Quel statut pour les collectivités religieuses en Valais ?

Cet article s’inscrit dans les réflexions que la Constituante valaisanne doit faire sur les relations entre l’Etat et les collectivités religieuses. Il est le 2ed’une série de trois articles sur le sujet.

Au niveau fédéral aucune neutralité n’est imposée dans l’espace public. Par exemple, le port de signes distinctifs religieux n’est interdit ni dans l’administration, ni dans les écoles ; cela n’a pas toujours été le cas et le Parlement fédéral a dû modifier la constitution à la suite de plusieurs arrêts du TF, dont celui célèbre sur les crucifix. S’agissant des cours de catéchisme chrétien, ils peuvent être dispensés à l’école publique, mais leur fréquentation n’est pas obligatoire. Les plans d’études (le plan d’études romand notamment) laissent la liberté aux cantons de traiter de cet enseignement. Le Valais n’intitule plus son enseignement religieux « catéchisme » mais de manière plus globale, pour éviter le reproche de sectarisme. A noter une curiosité valaisanne, la loi prévoit toujours que l’évêque est compétent pour décider qui est chargé de cet enseignement.

Par contre, l’Etat fédéral et cantonal doivent respecter les principes constitutionnels tels que l’égalité de traitement, non seulement entre les citoyens, mais également entre les collectivités religieuses. Dès lors, l’Etat doit rester aussi neutre que possible vis-à-vis des collectivités religieuses [1]. Dans les constitutions récemment révisées, on note une séparation bien plus nette entre l’Etat et les collectivités religieuses qu’auparavant.

La liberté de conscience et de croyance

Tout comme la Constitution fédérale [2], la Constitution valaisanne garantit la liberté de conscience et de croyance et le libre exercice du culte [3]. La liberté de religion est un droit fondamental, qui ne peut être restreint qu’à certaines conditions (la restriction est prévue par une base légale, elle poursuit un intérêt public et elle est proportionnée) [4]. Toute personne est libre de quitter une communauté religieuse ou de se convertir et les collectivités religieuses sont libres de s’organiser de manière autonome, dans les limites du droit public [5].

Quel statut pour les collectivités religieuses ?

Les cantons choisissent leur modèle de relation entre l’Etat et les collectivités religieuses, dans le respect des principes constitutionnels cités ci-dessus.

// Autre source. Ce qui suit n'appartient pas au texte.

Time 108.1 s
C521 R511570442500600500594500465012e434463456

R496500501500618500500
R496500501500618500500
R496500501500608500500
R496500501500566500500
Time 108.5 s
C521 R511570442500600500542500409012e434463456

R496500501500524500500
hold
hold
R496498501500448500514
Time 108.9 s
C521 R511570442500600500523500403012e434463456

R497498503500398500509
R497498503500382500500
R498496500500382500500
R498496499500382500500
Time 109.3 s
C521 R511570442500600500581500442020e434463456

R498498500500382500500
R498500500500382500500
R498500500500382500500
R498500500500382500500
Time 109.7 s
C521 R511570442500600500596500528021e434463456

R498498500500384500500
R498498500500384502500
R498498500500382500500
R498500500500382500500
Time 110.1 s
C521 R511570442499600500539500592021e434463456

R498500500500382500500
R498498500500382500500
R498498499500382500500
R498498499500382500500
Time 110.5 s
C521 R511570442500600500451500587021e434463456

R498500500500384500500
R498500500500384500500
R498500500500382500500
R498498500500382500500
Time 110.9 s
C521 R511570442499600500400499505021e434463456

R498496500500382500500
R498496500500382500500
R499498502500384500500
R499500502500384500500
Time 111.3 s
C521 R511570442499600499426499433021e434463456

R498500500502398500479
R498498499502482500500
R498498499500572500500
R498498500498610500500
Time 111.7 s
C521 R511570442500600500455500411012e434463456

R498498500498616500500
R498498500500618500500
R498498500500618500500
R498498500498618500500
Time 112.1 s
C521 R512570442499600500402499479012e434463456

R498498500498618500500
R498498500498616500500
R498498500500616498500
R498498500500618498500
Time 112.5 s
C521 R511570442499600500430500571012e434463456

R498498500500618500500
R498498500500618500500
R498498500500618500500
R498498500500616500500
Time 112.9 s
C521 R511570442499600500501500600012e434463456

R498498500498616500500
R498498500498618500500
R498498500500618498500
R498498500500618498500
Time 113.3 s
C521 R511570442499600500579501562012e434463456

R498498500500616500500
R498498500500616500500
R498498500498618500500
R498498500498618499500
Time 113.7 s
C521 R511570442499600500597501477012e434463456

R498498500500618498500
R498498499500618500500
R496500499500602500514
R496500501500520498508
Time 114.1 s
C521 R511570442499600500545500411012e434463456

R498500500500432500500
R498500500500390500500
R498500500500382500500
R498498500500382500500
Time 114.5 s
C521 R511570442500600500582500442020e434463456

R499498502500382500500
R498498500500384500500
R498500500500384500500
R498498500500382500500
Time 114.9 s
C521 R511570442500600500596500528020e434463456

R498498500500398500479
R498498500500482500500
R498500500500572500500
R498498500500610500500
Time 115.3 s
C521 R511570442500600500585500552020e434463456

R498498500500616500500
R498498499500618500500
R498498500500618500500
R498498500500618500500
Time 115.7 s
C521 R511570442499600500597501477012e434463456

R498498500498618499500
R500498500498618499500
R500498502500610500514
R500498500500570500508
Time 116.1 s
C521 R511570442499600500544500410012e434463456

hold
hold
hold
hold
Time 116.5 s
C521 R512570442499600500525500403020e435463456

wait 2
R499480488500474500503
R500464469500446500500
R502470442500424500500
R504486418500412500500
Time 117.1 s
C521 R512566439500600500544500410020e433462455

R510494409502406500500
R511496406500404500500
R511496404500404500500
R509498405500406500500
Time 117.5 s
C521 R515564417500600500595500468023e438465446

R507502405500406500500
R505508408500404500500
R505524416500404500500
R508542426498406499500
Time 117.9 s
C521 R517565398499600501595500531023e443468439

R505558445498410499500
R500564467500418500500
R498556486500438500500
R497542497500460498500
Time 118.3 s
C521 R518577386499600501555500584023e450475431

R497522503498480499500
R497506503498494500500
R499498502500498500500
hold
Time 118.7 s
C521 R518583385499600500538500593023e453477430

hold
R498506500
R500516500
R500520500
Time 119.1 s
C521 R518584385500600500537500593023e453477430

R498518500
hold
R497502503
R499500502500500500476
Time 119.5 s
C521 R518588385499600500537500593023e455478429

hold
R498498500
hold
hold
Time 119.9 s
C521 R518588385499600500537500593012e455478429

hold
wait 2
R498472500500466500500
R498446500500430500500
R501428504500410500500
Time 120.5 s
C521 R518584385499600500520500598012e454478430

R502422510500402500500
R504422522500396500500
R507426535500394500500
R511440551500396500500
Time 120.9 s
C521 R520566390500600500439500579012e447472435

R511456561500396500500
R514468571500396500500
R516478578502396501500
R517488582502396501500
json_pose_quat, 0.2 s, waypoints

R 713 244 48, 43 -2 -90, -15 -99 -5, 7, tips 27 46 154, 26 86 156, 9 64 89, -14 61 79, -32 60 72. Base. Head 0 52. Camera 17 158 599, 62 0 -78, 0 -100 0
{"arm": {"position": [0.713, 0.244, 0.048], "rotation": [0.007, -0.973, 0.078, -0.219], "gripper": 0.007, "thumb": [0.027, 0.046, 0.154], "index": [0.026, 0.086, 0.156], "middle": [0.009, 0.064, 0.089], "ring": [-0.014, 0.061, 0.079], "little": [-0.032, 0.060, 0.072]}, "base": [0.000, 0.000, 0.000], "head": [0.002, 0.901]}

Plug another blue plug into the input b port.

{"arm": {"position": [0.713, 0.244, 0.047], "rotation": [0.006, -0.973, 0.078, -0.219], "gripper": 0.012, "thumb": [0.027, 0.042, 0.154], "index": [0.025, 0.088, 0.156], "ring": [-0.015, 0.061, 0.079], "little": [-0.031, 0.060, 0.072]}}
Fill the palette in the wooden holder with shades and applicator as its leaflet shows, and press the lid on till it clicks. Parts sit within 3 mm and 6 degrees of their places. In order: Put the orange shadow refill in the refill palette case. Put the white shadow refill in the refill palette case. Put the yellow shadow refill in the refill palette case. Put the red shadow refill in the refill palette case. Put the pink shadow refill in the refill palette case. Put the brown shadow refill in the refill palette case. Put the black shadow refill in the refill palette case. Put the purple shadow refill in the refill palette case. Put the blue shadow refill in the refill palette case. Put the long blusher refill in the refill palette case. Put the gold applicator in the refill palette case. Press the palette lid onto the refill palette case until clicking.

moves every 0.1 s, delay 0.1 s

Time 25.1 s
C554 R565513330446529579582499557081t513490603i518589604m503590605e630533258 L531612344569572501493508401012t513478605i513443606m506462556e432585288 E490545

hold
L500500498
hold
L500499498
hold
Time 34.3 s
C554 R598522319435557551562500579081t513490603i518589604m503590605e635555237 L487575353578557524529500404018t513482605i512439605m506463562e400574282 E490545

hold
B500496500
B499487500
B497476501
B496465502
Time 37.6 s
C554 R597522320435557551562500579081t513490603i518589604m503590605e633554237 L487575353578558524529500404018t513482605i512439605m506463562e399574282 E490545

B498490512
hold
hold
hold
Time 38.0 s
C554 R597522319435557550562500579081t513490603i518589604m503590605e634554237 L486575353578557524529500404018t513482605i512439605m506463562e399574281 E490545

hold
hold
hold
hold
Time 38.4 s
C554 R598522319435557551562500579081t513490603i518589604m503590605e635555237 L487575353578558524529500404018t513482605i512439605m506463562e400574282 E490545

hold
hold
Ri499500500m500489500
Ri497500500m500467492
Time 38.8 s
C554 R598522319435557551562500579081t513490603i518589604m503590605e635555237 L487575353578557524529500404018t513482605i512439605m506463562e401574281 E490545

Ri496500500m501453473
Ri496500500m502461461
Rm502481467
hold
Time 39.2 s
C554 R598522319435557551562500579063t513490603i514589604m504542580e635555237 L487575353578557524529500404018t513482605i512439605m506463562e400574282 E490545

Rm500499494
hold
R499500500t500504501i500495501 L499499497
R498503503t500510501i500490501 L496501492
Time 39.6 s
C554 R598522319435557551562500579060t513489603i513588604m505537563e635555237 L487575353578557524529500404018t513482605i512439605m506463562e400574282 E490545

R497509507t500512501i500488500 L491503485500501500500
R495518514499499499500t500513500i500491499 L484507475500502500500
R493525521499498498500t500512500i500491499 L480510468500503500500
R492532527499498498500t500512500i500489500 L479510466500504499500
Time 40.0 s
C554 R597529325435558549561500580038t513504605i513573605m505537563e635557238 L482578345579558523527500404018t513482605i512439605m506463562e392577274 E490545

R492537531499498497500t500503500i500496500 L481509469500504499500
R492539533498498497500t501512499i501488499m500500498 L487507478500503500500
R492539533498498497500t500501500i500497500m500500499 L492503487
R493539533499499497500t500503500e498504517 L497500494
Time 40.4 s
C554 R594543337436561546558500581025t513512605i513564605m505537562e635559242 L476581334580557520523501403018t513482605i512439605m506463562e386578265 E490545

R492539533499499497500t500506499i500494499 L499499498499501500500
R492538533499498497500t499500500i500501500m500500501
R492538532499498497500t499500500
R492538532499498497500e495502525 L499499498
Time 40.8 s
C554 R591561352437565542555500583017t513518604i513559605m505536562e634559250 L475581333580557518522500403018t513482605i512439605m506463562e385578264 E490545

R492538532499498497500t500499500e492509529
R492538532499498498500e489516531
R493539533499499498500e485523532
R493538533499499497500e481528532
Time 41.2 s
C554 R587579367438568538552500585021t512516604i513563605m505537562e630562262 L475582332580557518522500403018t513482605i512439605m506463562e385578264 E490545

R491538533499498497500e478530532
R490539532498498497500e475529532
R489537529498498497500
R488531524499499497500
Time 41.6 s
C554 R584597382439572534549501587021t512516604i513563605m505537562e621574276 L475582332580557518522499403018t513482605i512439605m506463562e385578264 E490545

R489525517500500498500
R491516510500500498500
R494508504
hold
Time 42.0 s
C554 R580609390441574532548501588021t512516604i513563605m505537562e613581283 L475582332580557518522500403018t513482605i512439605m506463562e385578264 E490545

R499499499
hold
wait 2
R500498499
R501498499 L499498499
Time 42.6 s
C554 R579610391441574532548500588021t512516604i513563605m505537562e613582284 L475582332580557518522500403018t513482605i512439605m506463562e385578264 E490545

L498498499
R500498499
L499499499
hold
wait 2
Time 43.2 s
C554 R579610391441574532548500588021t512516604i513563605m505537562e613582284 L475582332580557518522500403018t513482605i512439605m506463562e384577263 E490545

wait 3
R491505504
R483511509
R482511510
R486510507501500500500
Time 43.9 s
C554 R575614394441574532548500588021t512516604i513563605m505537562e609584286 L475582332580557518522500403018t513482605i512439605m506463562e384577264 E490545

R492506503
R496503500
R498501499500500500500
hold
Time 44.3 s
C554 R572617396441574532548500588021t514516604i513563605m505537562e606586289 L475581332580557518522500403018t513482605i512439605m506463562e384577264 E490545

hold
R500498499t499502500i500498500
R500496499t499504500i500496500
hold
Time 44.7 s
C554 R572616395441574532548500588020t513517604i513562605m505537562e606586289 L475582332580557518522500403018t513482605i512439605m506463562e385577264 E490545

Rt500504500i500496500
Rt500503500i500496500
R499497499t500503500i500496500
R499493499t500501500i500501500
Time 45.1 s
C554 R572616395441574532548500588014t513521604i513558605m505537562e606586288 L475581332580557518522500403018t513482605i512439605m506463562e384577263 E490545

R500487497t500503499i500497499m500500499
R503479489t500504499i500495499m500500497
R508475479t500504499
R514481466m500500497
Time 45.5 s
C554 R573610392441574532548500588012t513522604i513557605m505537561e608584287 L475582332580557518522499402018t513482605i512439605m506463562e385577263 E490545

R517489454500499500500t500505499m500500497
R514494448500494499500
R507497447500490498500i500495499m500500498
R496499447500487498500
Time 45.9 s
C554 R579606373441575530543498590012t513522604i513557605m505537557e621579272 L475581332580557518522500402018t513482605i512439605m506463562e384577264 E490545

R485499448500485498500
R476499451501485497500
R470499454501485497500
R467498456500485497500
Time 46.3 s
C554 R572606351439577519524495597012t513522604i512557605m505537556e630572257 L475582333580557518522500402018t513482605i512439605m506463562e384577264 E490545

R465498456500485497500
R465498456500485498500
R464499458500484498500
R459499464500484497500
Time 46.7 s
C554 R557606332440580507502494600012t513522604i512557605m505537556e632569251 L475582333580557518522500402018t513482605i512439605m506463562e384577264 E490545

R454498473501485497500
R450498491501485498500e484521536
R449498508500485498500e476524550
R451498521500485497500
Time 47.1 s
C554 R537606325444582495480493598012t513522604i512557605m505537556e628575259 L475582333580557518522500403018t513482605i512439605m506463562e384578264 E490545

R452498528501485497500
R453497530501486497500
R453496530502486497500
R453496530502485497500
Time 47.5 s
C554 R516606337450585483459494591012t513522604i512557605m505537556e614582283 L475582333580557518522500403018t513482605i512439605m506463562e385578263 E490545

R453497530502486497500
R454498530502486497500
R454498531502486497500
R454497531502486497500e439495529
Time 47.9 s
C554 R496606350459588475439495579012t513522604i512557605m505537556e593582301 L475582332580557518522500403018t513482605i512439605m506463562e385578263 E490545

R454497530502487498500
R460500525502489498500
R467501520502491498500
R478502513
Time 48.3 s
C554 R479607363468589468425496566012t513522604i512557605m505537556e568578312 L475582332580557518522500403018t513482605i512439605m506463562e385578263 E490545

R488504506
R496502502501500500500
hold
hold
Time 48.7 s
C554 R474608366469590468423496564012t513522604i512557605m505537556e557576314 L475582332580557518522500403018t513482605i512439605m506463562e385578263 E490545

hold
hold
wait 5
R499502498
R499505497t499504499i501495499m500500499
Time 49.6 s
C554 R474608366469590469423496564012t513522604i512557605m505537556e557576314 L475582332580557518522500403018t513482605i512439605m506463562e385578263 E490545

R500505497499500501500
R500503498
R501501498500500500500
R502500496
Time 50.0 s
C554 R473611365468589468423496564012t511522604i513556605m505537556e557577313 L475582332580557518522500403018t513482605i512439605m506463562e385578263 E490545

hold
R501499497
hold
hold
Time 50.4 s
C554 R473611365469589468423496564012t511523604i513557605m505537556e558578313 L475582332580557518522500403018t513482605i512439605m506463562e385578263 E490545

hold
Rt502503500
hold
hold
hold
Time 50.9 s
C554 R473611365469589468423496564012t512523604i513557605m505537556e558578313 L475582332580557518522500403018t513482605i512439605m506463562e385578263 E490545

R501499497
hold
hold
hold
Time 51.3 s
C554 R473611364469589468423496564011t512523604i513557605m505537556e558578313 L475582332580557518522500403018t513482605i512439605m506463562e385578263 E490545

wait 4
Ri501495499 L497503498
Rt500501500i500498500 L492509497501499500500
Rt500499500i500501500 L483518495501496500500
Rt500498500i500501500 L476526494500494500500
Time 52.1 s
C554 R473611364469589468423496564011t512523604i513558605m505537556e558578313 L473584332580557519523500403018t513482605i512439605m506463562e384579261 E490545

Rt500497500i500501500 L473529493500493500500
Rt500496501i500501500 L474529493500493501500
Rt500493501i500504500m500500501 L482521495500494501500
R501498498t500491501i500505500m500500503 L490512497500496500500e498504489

Ils peuvent accorder deux sortes de statut aux collectivités religieuses : le statut de droit public, ou le statut de droit privé.

Le statut de droit public est un statut privilégié, qui donne le droit d’encaisser des impôts et d’avoir un accès facilité aux infrastructures étatiques (écoles, hôpitaux, prisons, etc.) : il offre donc un avantage concurrentiel par rapport aux collectivités non reconnues. La plupart des cantons, compétents pour attribuer l’un ou l’autre statut, ont accordé un statut de droit public aux Eglises protestante réformée et catholique romaine. En reconnaissant un statut de droit public, l’Etat reconnaît les activités d’une collectivité religieuse dans l’intérêt général et s’assure d’une bonne collaboration avec une collectivité religieuse donnée.

Depuis quelques années, certains cantons reconnaissent à d’autres minorités religieuses un statut de droit privé, mais avec une reconnaissance d’intérêt public. A titre d’exemple, six cantons ont reconnu d’intérêt public leur communauté israélite (Bâle-Ville, Fribourg, Saint-Gall, Berne, Zurich et Vaud) et seul Bâle-Ville a reconnu une communauté musulmane, en l’occurrence la communauté alévie [6].

Le Valais reconnaît à ce jour, le statut de droit public à l’Eglise catholique romaine et à l’Eglise réformée évangélique (Eglise protestante) [7]. Les autres confessions sont soumises au droit privé, et peuvent être reconnues d’intérêt général ou public.

La question qui se pose donc est de savoir si d’autres collectivités religieuses pourraient être reconnues de droit public, et si oui, à quelles conditions. Les Constituants devront répondre à cette double question.

Jean Zermatten

 

Références

[1] https://fr.wikipedia.org/wiki/Religion_en_Suisse.

[2]Art. 15 Cst. féd. (RS 101).

[3]Art. 2 al. 1 Cst./VS (RS/VS 101.1).

[4]Art. 36 Cst. féd. (RS 101).

[5]Art. 2 al. 2 Cst./VS (RS/VS 101.1).

[6] https://www.cic-info.ch/communautes-reconnues/.

[7] Art. 2 al. 3 Cst./VS (RS/VS 101.1).